In The Dog in the Manger, a creative deception allows a new order to spring from the old, secretly, while Tirso de Molina uses the death of a trickster to make an old order unite Christian virtue to their honor code.  Kings and their subjects must restore order or ultimately face the final condemnation of the play’s anti-hero.  Could Don Juan’s death paradoxically save them?  Such collective salvation is incomplete in the play, and fear and reverence are the only hopeful signs at the end of The Trickster of Seville.  The fact that subsequent works have changed the essential character of Don Juan, and therefore changed the ultimate ending, is not an encouraging sign in departure from the friar’s climax.  Tirso de Molina’s Don Juan is a trickster not a lover.  In the subsequent resurrections of the great seducer, the message of the servant Catalinon is completely lost.  We clearly prefer Don Juan alive and well so that we can fall asleep to our own vices and hypocrisies.  But in Tirso de Molina’s third act, the necessary polytheism is eliminated at the end of The Trickster of Seville, and reduced to God alone.  The trickster must die because there is only one god.  Only God can be amoral in the end.  In The Dog in the Manger, Tristan’s role in the play provides a secret service to love instead of honor.  He is the monotheist in hiding.  The audience is an accomplice to the secret revolution of the play, one that winks at the social order but revolts against it.  The audience is reoriented to the natural pursuit of love as imitators of God who created us in his/her image as male and female.  The audience can interrupt the sacred dance between Teodoro and Diana, and it must speak now or forever hold its peace.  What a society cannot imagine in new social arrangements, a trickster can.  While honor is puffed up, the public idol of Spanish society, the hermetic trickster instead serves romantic love as the true and lasting icon of a loving God.  Tristan is a secret messenger of the gods whose violation of taboo becomes a golden edge of new life for the lovers, and for the audience as their seconds in the makeshift wedding party. 







End Notes
1. William G. Doty and William J. Hynes, “Historical Overview of Theoretical Issues: The Problem of the Trickster,” Mythical Trickster Figures (Tuscaloosa: The University of Alabama Press, 1993), p. 14.

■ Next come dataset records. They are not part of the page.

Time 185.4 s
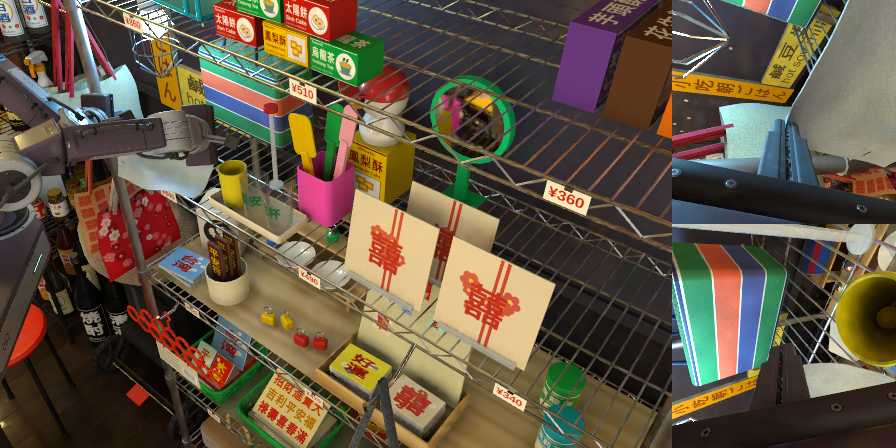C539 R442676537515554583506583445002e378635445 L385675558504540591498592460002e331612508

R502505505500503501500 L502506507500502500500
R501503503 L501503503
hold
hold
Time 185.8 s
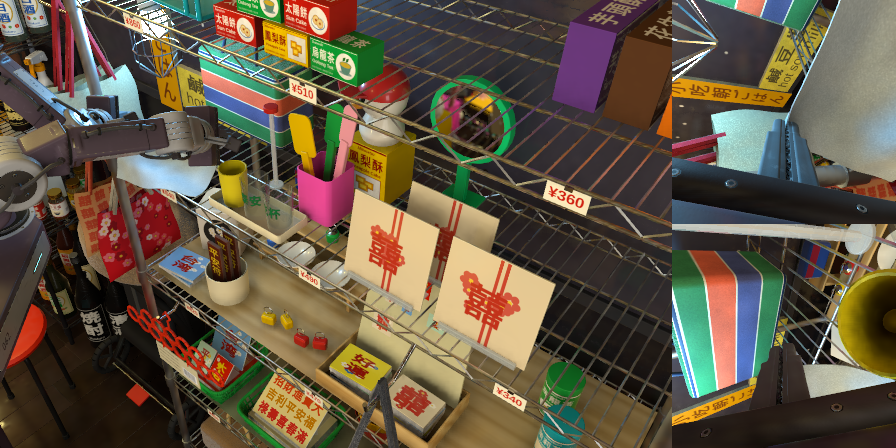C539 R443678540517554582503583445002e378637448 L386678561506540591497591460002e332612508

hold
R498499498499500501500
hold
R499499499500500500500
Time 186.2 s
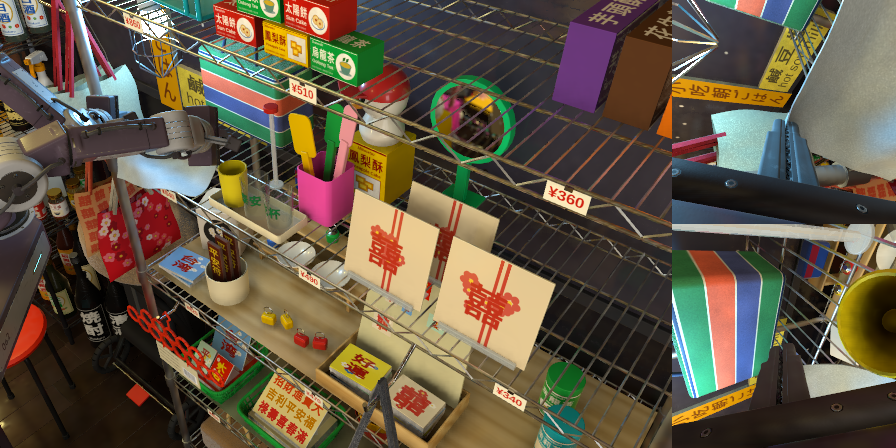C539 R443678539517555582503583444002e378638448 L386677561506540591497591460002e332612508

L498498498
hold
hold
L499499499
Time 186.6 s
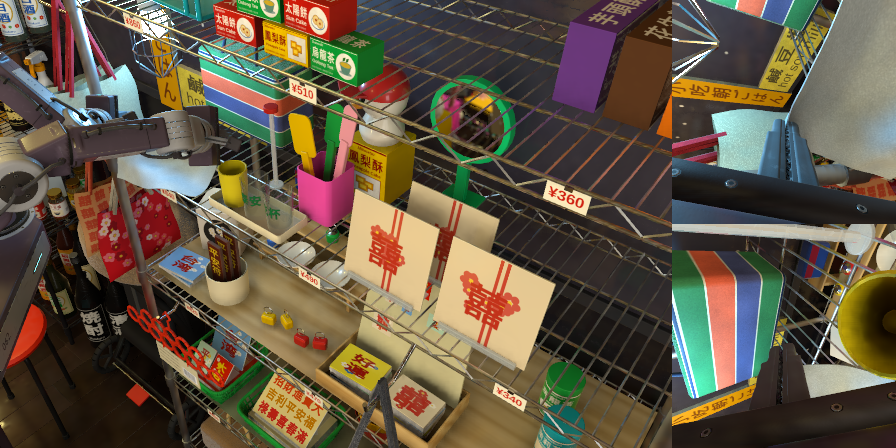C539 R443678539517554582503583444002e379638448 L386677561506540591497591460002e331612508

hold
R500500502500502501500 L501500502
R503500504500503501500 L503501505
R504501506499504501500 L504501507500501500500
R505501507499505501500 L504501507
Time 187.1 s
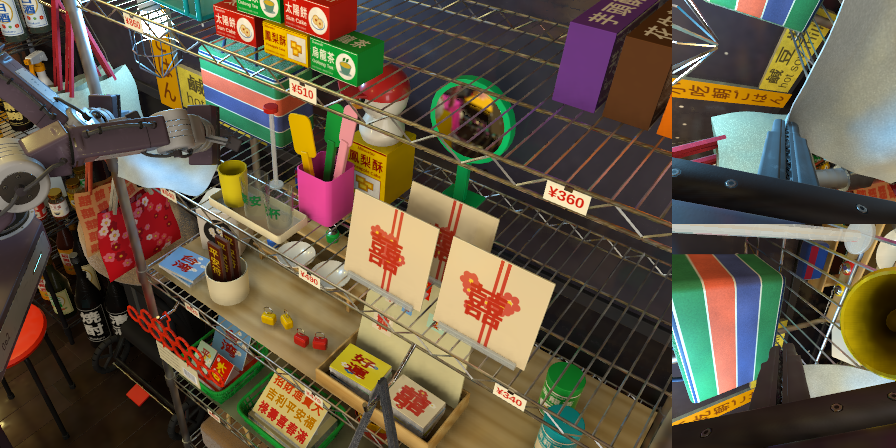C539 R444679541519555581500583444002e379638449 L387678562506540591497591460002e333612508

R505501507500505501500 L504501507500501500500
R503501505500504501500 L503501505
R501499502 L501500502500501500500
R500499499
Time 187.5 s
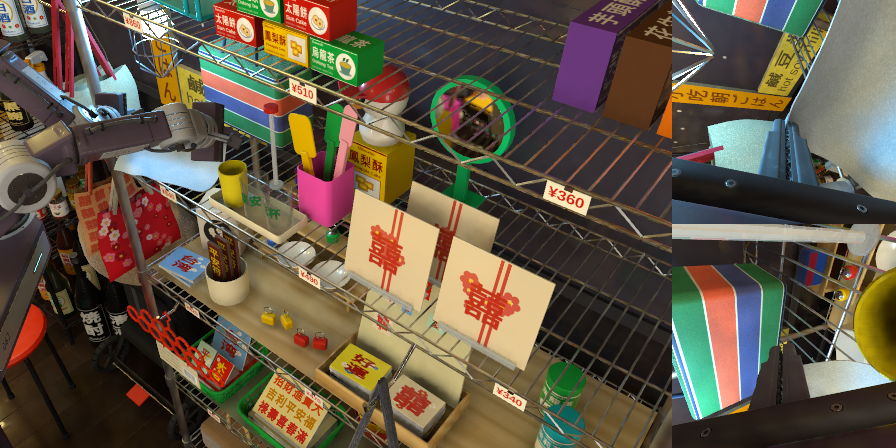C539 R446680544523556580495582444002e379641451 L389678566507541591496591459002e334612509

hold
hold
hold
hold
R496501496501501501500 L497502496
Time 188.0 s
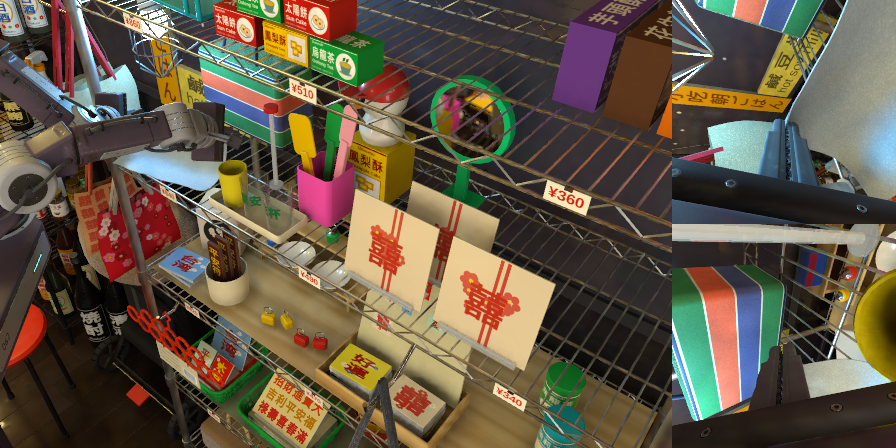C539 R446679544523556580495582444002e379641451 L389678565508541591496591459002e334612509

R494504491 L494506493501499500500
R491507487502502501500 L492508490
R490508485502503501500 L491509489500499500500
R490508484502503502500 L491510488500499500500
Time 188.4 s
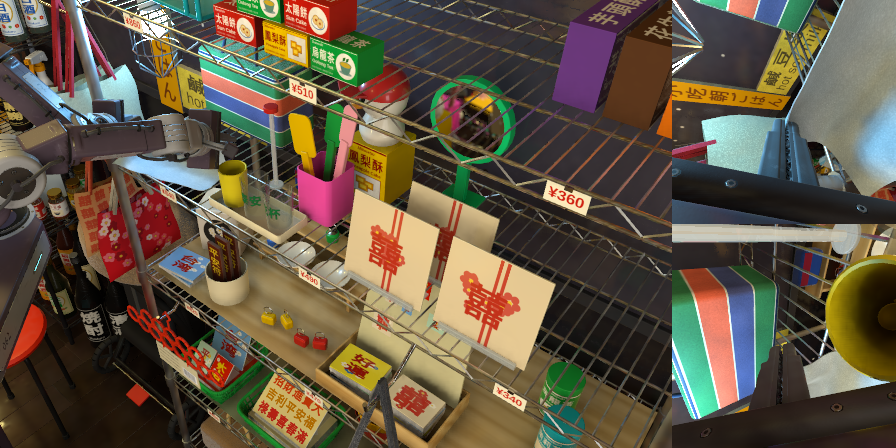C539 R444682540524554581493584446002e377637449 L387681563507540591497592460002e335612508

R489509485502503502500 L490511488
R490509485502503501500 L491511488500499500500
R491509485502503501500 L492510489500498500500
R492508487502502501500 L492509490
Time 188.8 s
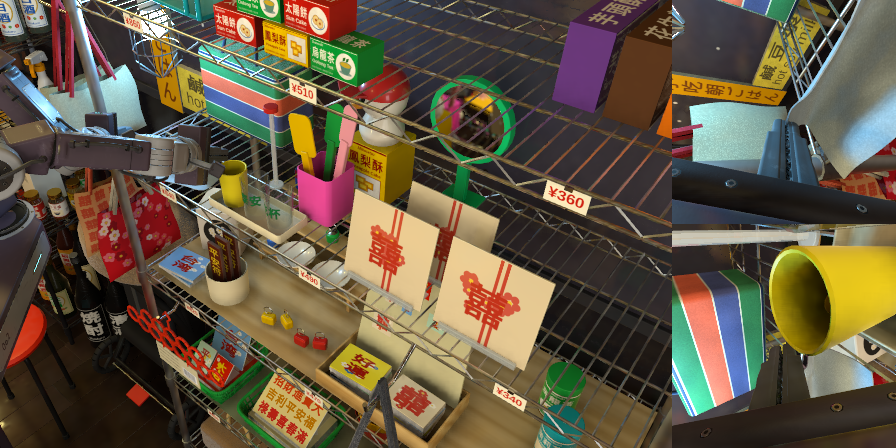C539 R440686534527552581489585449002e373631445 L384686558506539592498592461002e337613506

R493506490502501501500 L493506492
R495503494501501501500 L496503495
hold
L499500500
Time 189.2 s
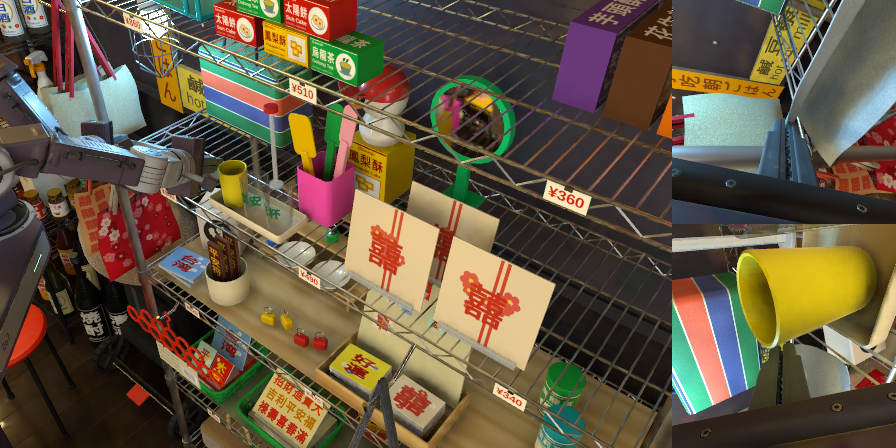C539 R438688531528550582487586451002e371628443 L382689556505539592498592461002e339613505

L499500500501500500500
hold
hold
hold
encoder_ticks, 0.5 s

2. William G. Doty, “A Lifetime of Trouble Making: Hermes as Trickster,” Mythical Trickster Figures, p. 57.

3.  Lewis Hyde, Trickster Makes This World: Mischief, Myth, and Art (New York: Farrar, Straus, and Giroux, 1998), p. 7.

4.  Ibid, p. 18.

5. William J. Hynes, “Mapping the Characteristics of Mythic Tricksters,” Mythical Trickster Figures, p. 43.

6.      Hyde, p. 13.

7.  Ibid.

8.  Ibid.

9.  Hynes, “Mapping the Characteristics of Mythic Tricksters,” p. 36.